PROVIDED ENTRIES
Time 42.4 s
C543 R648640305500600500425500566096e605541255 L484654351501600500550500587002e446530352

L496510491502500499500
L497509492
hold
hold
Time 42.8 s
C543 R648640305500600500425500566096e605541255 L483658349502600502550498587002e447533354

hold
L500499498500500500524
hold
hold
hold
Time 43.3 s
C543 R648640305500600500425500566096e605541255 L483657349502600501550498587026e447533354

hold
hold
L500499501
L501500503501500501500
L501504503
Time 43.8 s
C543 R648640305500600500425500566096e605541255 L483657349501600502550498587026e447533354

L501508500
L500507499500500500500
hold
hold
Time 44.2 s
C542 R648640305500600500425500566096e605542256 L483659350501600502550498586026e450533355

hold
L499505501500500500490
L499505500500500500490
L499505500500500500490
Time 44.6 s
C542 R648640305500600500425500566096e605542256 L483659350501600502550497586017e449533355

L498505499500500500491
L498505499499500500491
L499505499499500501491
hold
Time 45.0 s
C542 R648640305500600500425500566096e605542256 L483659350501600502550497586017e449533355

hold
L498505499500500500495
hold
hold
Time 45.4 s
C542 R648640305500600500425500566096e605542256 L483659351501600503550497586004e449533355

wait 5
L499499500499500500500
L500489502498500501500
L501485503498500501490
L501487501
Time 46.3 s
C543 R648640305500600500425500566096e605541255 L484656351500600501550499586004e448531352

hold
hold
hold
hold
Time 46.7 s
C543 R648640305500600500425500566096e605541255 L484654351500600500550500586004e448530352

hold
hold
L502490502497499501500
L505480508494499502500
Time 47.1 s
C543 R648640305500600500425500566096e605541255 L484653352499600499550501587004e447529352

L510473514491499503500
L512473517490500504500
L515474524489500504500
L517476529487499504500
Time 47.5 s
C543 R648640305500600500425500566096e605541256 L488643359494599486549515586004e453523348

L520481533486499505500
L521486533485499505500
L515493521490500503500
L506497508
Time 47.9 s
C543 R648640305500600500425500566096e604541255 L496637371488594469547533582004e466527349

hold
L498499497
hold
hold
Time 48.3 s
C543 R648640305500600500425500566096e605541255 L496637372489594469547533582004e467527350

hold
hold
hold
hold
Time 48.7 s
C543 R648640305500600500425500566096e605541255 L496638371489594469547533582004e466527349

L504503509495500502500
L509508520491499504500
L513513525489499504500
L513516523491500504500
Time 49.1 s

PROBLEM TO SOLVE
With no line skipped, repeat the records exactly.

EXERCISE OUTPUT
Time 42.4 s
C543 R648640305500600500425500566096e605541255 L484654351501600500550500587002e446530352

L496510491502500499500
L497509492
hold
hold
Time 42.8 s
C543 R648640305500600500425500566096e605541255 L483658349502600502550498587002e447533354

hold
L500499498500500500524
hold
hold
hold
Time 43.3 s
C543 R648640305500600500425500566096e605541255 L483657349502600501550498587026e447533354

hold
hold
L500499501
L501500503501500501500
L501504503
Time 43.8 s
C543 R648640305500600500425500566096e605541255 L483657349501600502550498587026e447533354

L501508500
L500507499500500500500
hold
hold
Time 44.2 s
C542 R648640305500600500425500566096e605542256 L483659350501600502550498586026e450533355

hold
L499505501500500500490
L499505500500500500490
L499505500500500500490
Time 44.6 s
C542 R648640305500600500425500566096e605542256 L483659350501600502550497586017e449533355

L498505499500500500491
L498505499499500500491
L499505499499500501491
hold
Time 45.0 s
C542 R648640305500600500425500566096e605542256 L483659350501600502550497586017e449533355

hold
L498505499500500500495
hold
hold
Time 45.4 s
C542 R648640305500600500425500566096e605542256 L483659351501600503550497586004e449533355

wait 5
L499499500499500500500
L500489502498500501500
L501485503498500501490
L501487501
Time 46.3 s
C543 R648640305500600500425500566096e605541255 L484656351500600501550499586004e448531352

hold
hold
hold
hold
Time 46.7 s
C543 R648640305500600500425500566096e605541255 L484654351500600500550500586004e448530352

hold
hold
L502490502497499501500
L505480508494499502500
Time 47.1 s
C543 R648640305500600500425500566096e605541255 L484653352499600499550501587004e447529352

L510473514491499503500
L512473517490500504500
L515474524489500504500
L517476529487499504500
Time 47.5 s
C543 R648640305500600500425500566096e605541256 L488643359494599486549515586004e453523348

L520481533486499505500
L521486533485499505500
L515493521490500503500
L506497508
Time 47.9 s
C543 R648640305500600500425500566096e604541255 L496637371488594469547533582004e466527349

hold
L498499497
hold
hold
Time 48.3 s
C543 R648640305500600500425500566096e605541255 L496637372489594469547533582004e467527350

hold
hold
hold
hold
Time 48.7 s
C543 R648640305500600500425500566096e605541255 L496638371489594469547533582004e466527349

L504503509495500502500
L509508520491499504500
L513513525489499504500
L513516523491500504500
Time 49.1 s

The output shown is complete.